Matthew Weihs, Managing Director, Bench Events, the organiser of the Africa Hotel Investment Forum (AHIF), which attracts all the major international hotel investors in Africa, where this report will be discussed in detail, concluded: “Africa is becoming an increasingly attractive place to do business. There is much less conflict and political unrest than a decade ago; continent-wide economic growth is around5% and that is forecast to continue, national economies are becoming less reliant on natural resources and many countries have taken steps to become more business friendly and to attract international investment. As we can see from this fascinating report, those strategies are paying off handsomely.”
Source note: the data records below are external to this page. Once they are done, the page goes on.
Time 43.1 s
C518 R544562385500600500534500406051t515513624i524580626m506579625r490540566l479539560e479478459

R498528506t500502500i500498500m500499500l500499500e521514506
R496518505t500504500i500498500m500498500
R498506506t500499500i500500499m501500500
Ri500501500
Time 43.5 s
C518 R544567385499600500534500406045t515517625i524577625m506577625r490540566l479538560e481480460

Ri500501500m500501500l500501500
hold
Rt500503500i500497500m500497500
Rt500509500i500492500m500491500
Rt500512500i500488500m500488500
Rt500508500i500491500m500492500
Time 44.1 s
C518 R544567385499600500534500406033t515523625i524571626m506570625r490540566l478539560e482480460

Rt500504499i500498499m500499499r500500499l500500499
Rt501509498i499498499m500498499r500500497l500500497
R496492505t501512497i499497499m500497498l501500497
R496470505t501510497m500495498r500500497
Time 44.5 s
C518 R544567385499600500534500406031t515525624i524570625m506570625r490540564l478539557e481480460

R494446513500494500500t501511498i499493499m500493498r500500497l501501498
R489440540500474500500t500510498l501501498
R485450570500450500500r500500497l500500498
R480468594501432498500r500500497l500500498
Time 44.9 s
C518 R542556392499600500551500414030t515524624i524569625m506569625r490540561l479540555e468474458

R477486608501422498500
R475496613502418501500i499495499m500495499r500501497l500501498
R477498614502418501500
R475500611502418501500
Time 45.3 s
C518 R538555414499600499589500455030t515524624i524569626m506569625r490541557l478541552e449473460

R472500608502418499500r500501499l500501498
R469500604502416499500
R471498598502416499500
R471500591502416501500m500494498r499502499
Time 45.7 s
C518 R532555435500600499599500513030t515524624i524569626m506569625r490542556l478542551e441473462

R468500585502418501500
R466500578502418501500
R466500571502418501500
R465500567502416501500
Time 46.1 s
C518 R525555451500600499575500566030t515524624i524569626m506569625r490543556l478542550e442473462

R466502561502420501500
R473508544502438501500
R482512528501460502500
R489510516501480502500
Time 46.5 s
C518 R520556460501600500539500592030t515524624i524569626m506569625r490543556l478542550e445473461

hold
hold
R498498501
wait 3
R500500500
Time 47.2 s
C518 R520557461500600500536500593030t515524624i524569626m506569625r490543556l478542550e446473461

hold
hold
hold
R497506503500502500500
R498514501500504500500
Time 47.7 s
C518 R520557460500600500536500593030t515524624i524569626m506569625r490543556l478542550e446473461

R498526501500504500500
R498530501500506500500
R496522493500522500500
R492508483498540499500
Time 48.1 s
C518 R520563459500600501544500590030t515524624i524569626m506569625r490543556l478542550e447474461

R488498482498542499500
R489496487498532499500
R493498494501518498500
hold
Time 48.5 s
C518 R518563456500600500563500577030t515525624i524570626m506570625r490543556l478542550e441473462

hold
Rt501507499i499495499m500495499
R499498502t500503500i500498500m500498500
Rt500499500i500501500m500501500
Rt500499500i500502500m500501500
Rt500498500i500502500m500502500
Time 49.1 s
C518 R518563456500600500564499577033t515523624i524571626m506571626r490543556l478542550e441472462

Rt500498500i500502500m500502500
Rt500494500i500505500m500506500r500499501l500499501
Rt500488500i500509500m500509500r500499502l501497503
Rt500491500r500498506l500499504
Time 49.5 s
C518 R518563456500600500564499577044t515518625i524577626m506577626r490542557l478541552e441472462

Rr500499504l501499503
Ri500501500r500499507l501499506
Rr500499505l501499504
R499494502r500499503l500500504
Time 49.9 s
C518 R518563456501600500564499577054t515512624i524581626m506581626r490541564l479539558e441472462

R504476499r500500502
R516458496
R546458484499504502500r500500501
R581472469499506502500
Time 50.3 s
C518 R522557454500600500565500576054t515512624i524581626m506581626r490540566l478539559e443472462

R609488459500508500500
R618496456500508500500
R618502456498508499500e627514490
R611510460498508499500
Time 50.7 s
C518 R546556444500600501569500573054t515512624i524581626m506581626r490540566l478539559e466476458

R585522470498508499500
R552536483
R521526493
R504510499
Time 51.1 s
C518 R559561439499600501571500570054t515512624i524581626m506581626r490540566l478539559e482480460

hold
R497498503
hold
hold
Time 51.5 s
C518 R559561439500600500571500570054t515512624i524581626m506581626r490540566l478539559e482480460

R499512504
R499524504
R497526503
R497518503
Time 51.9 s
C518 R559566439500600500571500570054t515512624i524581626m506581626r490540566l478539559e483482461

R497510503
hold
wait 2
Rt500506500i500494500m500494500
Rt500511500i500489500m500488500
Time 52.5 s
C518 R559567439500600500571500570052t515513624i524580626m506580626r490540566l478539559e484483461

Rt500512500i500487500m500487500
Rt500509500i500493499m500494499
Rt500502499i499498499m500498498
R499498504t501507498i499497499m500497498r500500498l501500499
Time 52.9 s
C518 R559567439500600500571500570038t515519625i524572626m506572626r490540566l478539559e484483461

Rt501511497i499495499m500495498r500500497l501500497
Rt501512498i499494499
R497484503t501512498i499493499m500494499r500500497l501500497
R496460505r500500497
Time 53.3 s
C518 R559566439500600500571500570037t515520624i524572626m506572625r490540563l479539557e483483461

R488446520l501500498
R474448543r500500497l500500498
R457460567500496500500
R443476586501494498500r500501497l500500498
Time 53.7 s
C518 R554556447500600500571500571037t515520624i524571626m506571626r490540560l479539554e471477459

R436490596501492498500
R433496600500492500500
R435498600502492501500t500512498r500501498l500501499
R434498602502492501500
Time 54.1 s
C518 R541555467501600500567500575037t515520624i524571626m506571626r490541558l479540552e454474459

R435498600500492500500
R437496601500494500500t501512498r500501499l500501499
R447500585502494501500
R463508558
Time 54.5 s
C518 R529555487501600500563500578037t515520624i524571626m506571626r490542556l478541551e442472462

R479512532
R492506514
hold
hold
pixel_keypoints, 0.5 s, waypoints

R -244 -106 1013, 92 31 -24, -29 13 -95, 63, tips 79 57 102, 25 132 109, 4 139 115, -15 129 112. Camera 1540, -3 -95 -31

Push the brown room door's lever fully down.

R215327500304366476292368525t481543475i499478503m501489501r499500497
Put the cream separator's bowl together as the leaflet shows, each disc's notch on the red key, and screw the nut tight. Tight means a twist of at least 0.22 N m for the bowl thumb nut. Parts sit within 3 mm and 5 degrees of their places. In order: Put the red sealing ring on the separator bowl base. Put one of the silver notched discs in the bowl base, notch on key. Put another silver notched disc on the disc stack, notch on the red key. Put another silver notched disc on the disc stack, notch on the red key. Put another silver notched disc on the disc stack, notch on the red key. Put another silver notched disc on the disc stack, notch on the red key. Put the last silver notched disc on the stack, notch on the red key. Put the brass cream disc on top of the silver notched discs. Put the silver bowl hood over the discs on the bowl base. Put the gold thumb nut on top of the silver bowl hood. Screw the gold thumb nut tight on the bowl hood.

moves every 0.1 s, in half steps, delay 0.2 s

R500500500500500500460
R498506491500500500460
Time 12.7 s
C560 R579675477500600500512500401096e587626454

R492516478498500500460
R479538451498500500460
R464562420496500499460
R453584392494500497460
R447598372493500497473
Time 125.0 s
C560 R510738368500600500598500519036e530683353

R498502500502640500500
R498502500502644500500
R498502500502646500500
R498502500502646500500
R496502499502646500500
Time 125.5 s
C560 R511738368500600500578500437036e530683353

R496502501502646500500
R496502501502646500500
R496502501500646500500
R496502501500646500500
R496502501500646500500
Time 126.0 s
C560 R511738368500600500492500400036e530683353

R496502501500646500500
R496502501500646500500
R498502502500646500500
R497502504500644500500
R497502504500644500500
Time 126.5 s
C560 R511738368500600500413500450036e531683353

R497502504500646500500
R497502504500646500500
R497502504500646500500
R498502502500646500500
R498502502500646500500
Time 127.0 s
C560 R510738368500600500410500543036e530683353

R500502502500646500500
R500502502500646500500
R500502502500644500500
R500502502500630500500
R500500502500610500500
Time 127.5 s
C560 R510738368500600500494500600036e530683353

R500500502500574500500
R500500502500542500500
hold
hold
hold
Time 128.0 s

AHIF is the preeminent gathering of international investors in hotels in Africa. It takes place in Addis Ababa on Sept 30 – October 1, 2015.
The W Hospitality Group, a founding member of Hotel Partners Africa, specialises in the provision of advisory services to the hotel, tourism and leisure industries, providing a full range of services to clients who have investments in the sector, or who are looking to enter them through development, acquisition or other means.
In sub-Saharan Africa W Hospitality Group is regarded as the market leader due to the market and financial expertise of its staff, its worldwide knowledge, and its commitment to its clients. In Africa, W Hospitality Group has to date worked in 36 countries on the continent, from its Lagos and Addis Ababa offices.